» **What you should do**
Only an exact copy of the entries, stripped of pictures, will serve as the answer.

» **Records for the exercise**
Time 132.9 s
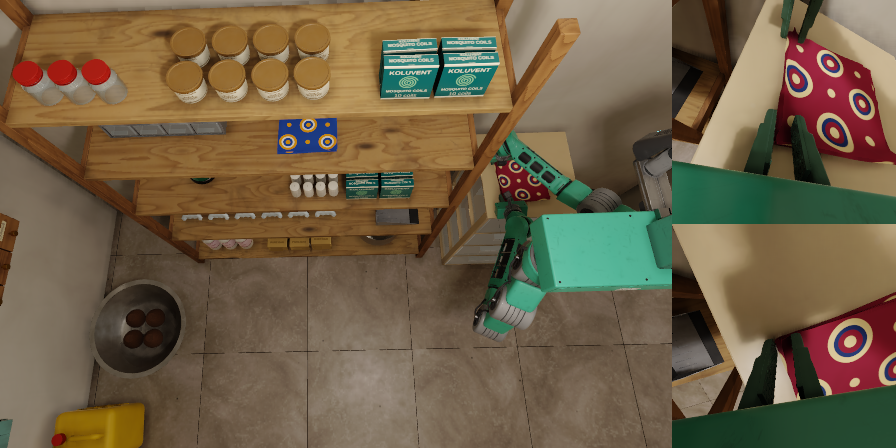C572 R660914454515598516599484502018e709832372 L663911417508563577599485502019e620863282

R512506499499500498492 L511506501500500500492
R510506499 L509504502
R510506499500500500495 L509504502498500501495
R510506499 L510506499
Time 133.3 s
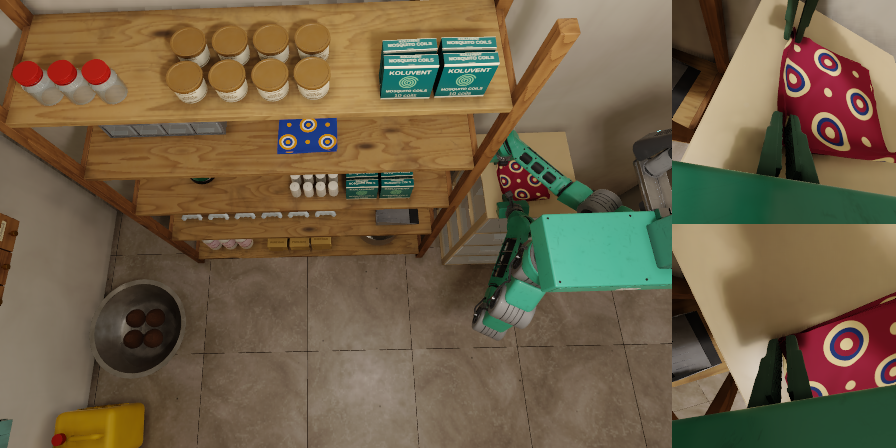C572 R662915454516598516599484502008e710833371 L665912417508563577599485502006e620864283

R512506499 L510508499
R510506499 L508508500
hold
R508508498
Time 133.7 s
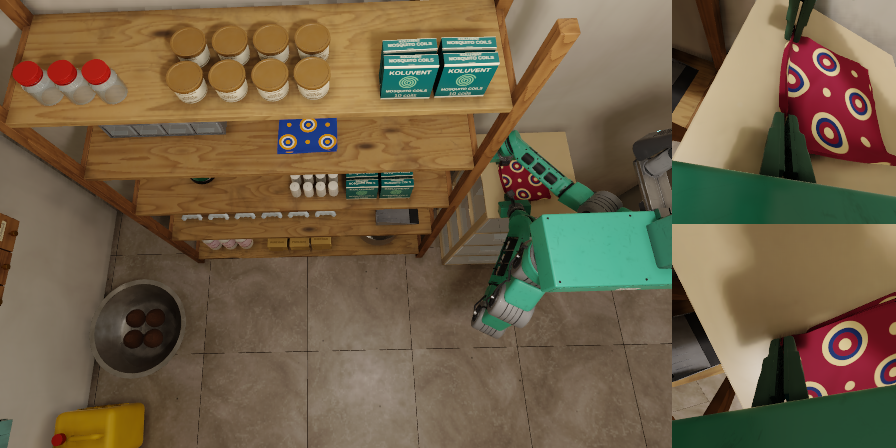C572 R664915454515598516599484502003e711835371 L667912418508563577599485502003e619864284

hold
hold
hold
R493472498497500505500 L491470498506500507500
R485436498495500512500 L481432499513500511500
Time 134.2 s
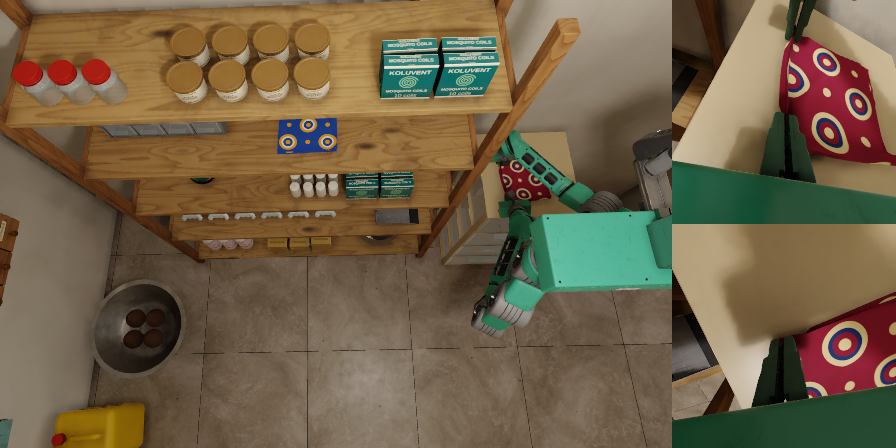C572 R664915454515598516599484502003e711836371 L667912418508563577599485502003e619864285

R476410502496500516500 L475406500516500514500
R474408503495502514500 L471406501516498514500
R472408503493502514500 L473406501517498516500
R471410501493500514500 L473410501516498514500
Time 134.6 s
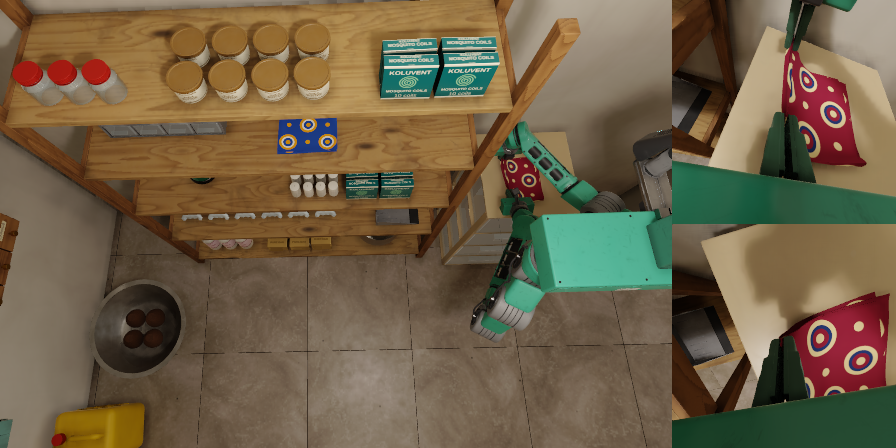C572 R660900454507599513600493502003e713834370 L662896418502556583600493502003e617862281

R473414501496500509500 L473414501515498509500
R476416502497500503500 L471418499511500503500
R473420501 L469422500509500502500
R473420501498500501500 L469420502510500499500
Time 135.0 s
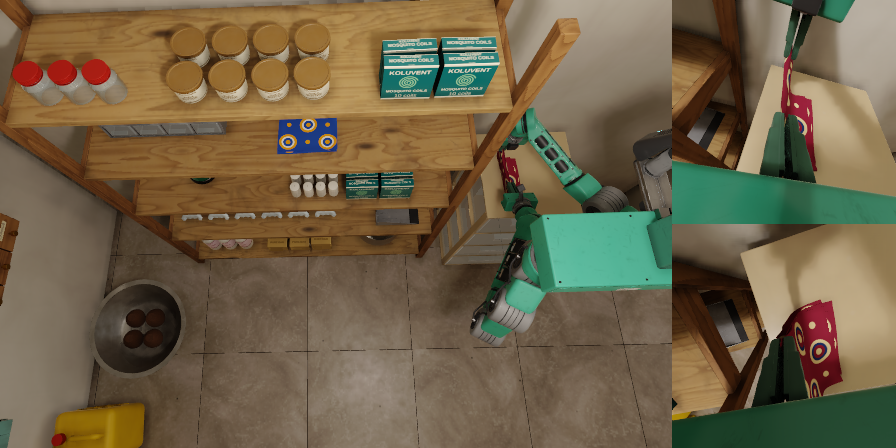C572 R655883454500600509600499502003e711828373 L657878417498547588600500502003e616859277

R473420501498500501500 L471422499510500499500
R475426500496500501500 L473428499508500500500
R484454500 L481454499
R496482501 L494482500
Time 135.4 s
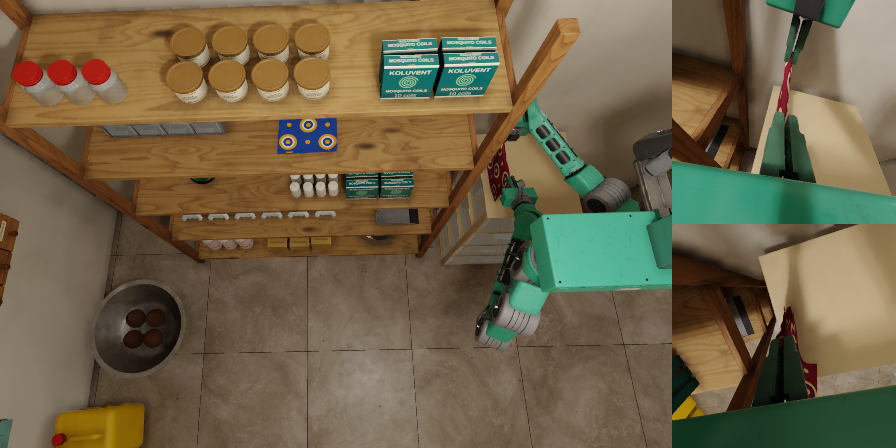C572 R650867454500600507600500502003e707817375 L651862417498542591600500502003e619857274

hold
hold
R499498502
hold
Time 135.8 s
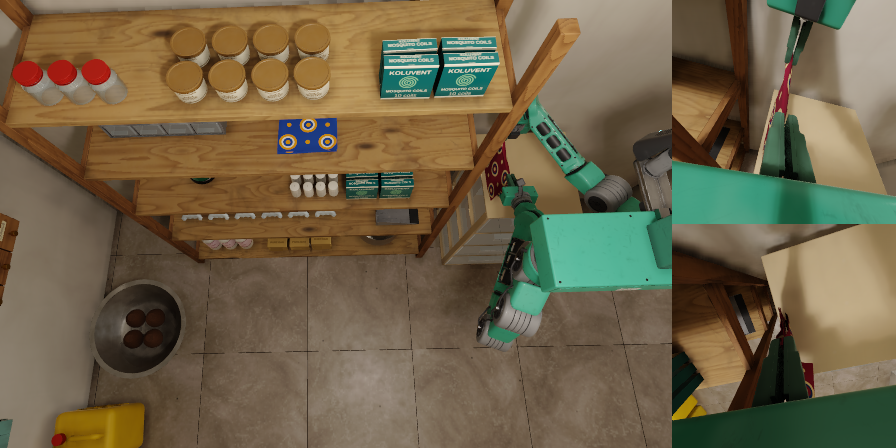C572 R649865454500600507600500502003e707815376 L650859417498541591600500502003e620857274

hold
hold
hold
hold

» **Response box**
Time 132.9 s
C572 R660914454515598516599484502018e709832372 L663911417508563577599485502019e620863282

R512506499499500498492 L511506501500500500492
R510506499 L509504502
R510506499500500500495 L509504502498500501495
R510506499 L510506499
Time 133.3 s
C572 R662915454516598516599484502008e710833371 L665912417508563577599485502006e620864283

R512506499 L510508499
R510506499 L508508500
hold
R508508498
Time 133.7 s
C572 R664915454515598516599484502003e711835371 L667912418508563577599485502003e619864284

hold
hold
hold
R493472498497500505500 L491470498506500507500
R485436498495500512500 L481432499513500511500
Time 134.2 s
C572 R664915454515598516599484502003e711836371 L667912418508563577599485502003e619864285

R476410502496500516500 L475406500516500514500
R474408503495502514500 L471406501516498514500
R472408503493502514500 L473406501517498516500
R471410501493500514500 L473410501516498514500
Time 134.6 s
C572 R660900454507599513600493502003e713834370 L662896418502556583600493502003e617862281

R473414501496500509500 L473414501515498509500
R476416502497500503500 L471418499511500503500
R473420501 L469422500509500502500
R473420501498500501500 L469420502510500499500
Time 135.0 s
C572 R655883454500600509600499502003e711828373 L657878417498547588600500502003e616859277

R473420501498500501500 L471422499510500499500
R475426500496500501500 L473428499508500500500
R484454500 L481454499
R496482501 L494482500
Time 135.4 s
C572 R650867454500600507600500502003e707817375 L651862417498542591600500502003e619857274

hold
hold
R499498502
hold
Time 135.8 s
C572 R649865454500600507600500502003e707815376 L650859417498541591600500502003e620857274

hold
hold
hold
hold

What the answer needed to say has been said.